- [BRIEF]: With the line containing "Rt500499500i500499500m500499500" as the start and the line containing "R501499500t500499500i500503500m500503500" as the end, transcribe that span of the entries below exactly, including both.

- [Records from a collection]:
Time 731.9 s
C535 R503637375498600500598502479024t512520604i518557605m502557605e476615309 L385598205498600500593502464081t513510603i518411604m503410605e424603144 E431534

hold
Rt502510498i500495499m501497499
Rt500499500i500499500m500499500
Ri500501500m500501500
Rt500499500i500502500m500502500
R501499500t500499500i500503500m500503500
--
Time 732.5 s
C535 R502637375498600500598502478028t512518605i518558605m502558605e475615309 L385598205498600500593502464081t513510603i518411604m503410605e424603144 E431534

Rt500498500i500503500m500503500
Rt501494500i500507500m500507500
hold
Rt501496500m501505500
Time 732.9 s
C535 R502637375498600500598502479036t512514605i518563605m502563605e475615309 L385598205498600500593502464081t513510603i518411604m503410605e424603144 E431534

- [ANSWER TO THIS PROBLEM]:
Rt500499500i500499500m500499500
Ri500501500m500501500
Rt500499500i500502500m500502500
R501499500t500499500i500503500m500503500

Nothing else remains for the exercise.